Commission member Josh Bokee said the research presented to the panel indicated that a mixed-use development would provide a better opportunity for the city.
“Mixed uses offer the best opportunity on stimulating investment through the Golden Mile,” he said. “It offers the greatest economic value for residents of the city. If residential is not possible today, it seems more of a phasing issue and not a zoning issue.”
Commission member Richard Stup was the only member to voice support for allowing the zoning change, citing a need for a catalyst at the mall. He said he agreed with some of his colleagues’ ideas, but wanted to see development at the mall sooner.
The five aldermen approved the Golden Mile Small Area Plan in January, which includes guidelines for developing the Golden Mile.

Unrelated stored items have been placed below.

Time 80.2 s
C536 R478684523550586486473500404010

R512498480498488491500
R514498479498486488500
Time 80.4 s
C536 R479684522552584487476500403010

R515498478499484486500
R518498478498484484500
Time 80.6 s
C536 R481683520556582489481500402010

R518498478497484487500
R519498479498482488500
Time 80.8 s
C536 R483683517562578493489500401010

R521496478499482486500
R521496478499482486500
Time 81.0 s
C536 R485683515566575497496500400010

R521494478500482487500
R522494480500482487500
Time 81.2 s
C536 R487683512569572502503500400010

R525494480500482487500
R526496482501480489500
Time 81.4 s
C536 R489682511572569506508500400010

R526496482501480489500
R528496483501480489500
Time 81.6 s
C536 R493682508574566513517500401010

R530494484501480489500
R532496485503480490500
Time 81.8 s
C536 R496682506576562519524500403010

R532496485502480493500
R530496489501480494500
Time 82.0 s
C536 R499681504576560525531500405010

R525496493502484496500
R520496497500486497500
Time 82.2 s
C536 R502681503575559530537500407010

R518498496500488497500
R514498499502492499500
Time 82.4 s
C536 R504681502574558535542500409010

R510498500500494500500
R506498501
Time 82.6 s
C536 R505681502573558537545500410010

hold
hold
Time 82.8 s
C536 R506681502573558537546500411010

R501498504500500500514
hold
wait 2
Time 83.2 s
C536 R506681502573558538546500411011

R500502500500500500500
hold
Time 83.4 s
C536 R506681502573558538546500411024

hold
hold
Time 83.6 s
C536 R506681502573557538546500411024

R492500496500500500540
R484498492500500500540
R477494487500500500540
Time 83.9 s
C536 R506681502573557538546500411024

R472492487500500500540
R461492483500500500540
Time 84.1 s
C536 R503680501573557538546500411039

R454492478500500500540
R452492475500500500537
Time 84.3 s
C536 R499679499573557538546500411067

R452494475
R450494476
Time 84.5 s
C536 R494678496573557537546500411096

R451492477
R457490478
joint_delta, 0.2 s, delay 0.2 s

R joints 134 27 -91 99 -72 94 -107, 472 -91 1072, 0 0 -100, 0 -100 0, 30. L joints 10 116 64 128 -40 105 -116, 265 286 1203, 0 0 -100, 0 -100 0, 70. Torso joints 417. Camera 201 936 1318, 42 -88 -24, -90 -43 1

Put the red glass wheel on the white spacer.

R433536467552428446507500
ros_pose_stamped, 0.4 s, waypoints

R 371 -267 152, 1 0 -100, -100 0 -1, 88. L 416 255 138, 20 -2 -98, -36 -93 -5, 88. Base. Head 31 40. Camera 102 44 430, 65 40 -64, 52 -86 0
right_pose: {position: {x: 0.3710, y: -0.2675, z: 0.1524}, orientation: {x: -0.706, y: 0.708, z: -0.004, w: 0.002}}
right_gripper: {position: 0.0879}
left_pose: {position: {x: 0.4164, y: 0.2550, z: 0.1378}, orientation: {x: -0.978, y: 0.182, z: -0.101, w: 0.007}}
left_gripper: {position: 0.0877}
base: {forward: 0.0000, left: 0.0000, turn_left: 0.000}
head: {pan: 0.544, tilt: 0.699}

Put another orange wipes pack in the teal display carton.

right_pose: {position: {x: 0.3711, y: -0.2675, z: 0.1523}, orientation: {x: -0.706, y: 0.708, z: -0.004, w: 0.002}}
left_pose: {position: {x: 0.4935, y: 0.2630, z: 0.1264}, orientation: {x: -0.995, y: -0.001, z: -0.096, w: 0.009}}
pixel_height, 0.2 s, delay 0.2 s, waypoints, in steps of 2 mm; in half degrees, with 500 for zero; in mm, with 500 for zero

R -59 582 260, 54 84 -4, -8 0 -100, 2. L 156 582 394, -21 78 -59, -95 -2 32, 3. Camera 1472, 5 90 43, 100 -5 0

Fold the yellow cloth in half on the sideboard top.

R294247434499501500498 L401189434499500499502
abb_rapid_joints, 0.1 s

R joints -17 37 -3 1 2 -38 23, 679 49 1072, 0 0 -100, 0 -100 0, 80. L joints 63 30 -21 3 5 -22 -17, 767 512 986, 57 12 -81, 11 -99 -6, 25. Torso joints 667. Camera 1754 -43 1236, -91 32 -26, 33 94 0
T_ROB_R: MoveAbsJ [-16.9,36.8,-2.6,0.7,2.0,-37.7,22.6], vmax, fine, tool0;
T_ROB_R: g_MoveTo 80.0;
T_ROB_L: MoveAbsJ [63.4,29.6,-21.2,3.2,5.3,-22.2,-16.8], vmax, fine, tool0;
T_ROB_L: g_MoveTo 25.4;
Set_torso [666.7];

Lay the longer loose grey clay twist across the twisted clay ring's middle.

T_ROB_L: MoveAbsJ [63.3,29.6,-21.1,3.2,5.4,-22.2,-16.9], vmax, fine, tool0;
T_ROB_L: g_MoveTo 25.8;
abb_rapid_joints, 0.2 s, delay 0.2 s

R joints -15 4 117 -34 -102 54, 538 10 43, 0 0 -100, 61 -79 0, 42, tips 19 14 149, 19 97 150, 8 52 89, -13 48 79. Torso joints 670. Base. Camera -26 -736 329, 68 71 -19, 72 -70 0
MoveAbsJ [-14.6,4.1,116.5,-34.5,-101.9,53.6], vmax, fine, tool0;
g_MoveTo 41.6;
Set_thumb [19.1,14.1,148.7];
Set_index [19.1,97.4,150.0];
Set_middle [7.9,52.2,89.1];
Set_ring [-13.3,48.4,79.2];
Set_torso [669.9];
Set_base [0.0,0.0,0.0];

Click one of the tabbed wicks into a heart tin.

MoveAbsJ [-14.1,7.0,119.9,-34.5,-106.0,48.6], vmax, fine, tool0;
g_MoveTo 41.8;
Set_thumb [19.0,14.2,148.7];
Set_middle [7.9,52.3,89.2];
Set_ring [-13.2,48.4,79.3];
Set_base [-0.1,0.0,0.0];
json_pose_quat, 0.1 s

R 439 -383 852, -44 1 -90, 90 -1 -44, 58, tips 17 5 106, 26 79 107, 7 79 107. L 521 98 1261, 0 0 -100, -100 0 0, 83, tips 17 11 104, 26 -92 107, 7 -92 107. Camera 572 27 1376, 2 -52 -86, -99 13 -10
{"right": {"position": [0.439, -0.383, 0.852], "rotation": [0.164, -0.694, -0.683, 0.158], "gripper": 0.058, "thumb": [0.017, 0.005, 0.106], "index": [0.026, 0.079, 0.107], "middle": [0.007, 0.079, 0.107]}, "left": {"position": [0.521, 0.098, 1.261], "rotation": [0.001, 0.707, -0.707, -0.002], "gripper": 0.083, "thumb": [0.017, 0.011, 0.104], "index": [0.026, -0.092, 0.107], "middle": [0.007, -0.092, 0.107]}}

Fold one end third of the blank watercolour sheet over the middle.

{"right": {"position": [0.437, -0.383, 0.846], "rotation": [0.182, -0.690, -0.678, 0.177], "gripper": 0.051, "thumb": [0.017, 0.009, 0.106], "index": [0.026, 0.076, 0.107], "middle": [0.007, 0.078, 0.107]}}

The area has been a frequent source of complaints from residents for years as stores have closed, leaving vacancies in some of the shopping centers.
Residents have also complained about safety in the area, and asked for it to be revitalized. The mall, which occupies a large section of the Golden Mile corridor, currently has just two stores inside its building.
“The condition of the property is an embarrassment to the city,” Stup said. “The only way that’s going to change, and the only way the implementation [of the Golden Mile Small Area Plan] is for things to start happening.”
Three residents spoke in favor of not changing the zoning, fearing a big-box store would take the mall’s place.
Sharon Glaser, who lives in the area, said she and other residents don’t want to see a Walmart replacing the mall.
“Do we need another big-box store like a Walmart?” Glaser said. “We already have two Walmarts within six miles of each other. Building another Walmart would probably affect the mom-and-pop businesses we already have here.”
The mayor and aldermen will discuss the zoning change at a future public hearing, a date for which has not yet been set.